El fallo de la Corte Suprema que ejecutó la pena de prisión domiciliaria e inhabilitación perpetua contra la ex presidenta marcó un quiebre absoluto en el mapa político argentino
Entre reclamos de «proscripción» y fuertes tensiones internas en el peronismo, el kirchnerismo consolidó una campaña permanente por su liberación.
Este miércoles se cumple el primer aniversario del histórico fallo judicial de la Corte Suprema en la causa Vialidad, el cual ejecutó la condena a seis años de prisión e inhabilitación perpetua contra la ex mandataria Cristina Fernández de Kirchner. Aquella resolución judicial generó un profundo cimbronazo en el tablero político e institucional del país, sumergiendo a las bases del kirchnerismo en un estado de shock y movilización constante. Las jornadas previas y posteriores a la confirmación de la pena se desarrollaron bajo un clima de marcada tensión social, con un Partido Justicialista —que la había ungido como su presidenta— en estado de alerta deliberativo ante lo que denunciaron públicamente como un intento de proscripción electoral.
El último discurso, tensiones internas y el búnker de Constitución
Días antes de que se formalizara el arresto, el 9 de junio, la ex jefa de Estado pronunció su último discurso de manera presencial en la emblemática sede partidaria de Matheu 130. En esa oportunidad, definió su inminente detención domiciliaria como un «certificado de dignidad» frente al acoso del que denominó el «Partido Judicial». Aquel acto también expuso las fisuras del peronismo: el gobernador de la provincia de Buenos Aires, Axel Kicillof, se hizo presente para manifestar su solidaridad en medio de su conocida disputa política con Máximo Kirchner, pero fue recibido con hostilidad y provocaciones por parte de la militancia de La Cámpora.
Aunque inicialmente se evaluaron estrategias de resistencia colectiva para impedir el arresto, la idea fue rápidamente descartada por la propia ex mandataria, quien optó por recluirse a esperar la notificación en su departamento ubicado en San José 1111, en el barrio porteño de Constitución.

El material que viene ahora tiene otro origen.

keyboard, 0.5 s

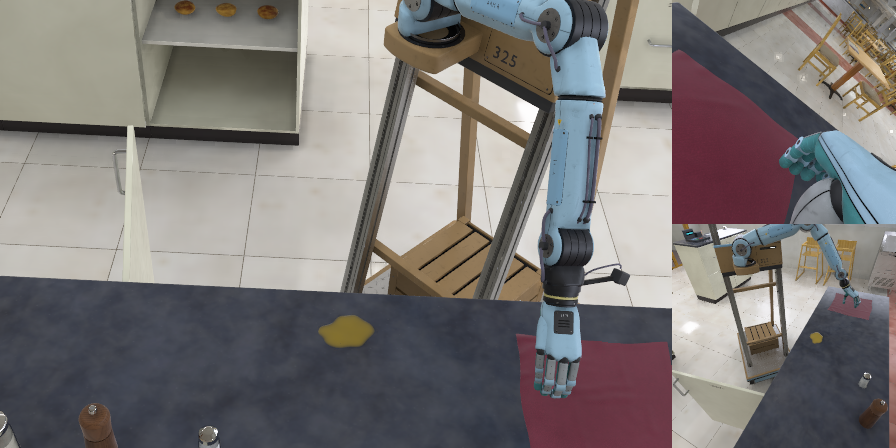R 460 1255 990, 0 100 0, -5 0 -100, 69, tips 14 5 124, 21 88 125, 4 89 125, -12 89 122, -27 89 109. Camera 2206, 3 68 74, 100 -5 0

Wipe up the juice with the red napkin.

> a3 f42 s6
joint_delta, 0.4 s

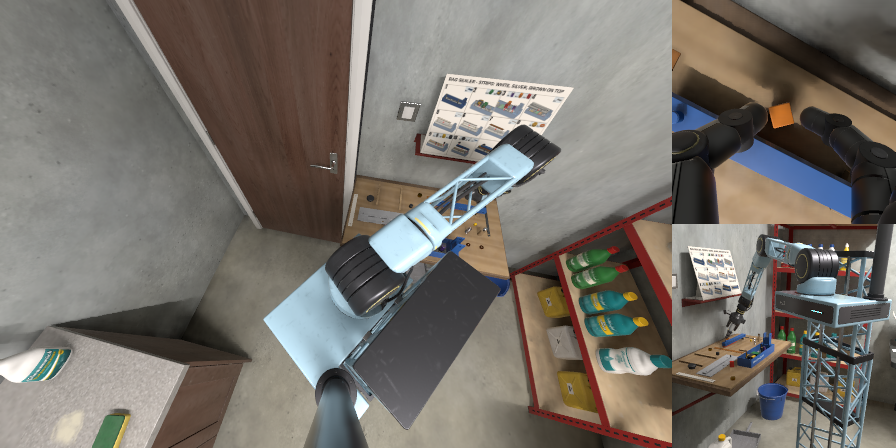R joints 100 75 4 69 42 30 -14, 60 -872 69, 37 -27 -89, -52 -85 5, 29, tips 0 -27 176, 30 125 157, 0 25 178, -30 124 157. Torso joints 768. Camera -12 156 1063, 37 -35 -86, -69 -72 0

Desde el 10 de diciembre, fecha en que se conoció el veredicto del máximo tribunal, esa esquina se transformó en un santuario de peregrinación militante, donde miles de seguidores instalaron guardias y vigilias que se prolongaron durante semanas. Entre el 10 y el 12 de junio, el conflicto social escaló con cortes masivos en los principales accesos a la Capital Federal promovidos por sindicatos y movimientos sociales. Finalmente, el 17 de junio, Cristina Kirchner recibió la notificación del arresto por vía virtual e inició formalmente el cumplimiento de la pena.
La controversia por las apariciones y el régimen de visitas
El cumplimiento de la prisión domiciliaria no estuvo exento de polémicas. El Tribunal Oral Federal 2 (TOF 2) dispuso el uso de una tobillera electrónica y severas restricciones para recibir visitas, medidas que desde el entorno kirchnerista catalogaron como un «trato degradante». No obstante, la atención pública se centró en el balcón del departamento de Constitución. Mientras desde el oficialismo conducido por Javier Milei celebraban la detención, la ex presidenta utilizaba ese espacio para saludar, gesticular e incluso bailar ante la militancia apostada en la calle, provocando el malestar de detractores y vecinos que acusaban una trivialización de la condena. La controversia se disipó luego de que las autoridades judiciales determinaran que podía hacer uso del balcón bajo criterios de «buen juicio, prudencia y sentido común».
El foco de conflicto más agudo se trasladó posteriormente al plano de las reuniones políticas domiciliarias. Al principio, la ex mandataria mantenía encuentros casi diarios con dirigentes en su vivienda, pero la filtración de una reunión política con nueve economistas encendió las alarmas de la oposición y de la Justicia, que argumentaban la incompatibilidad de tales actividades con su condición de condenada e inhabilitada. Ante esto, el TOF 2 endureció el régimen permitiendo un máximo de tres visitantes en simultáneo por un límite de dos horas. Hasta la fecha, según confirmaron fuentes judiciales a la Agencia Noticias Argentinas, todos los recursos presentados por la defensa para flexibilizar el confinamiento han sido rechazados. Al día de hoy, la consigna «Cristina Libre» comanda las acciones del ala dura del movimiento, profundizando las distancias con los sectores del peronismo que responden a Kicillof.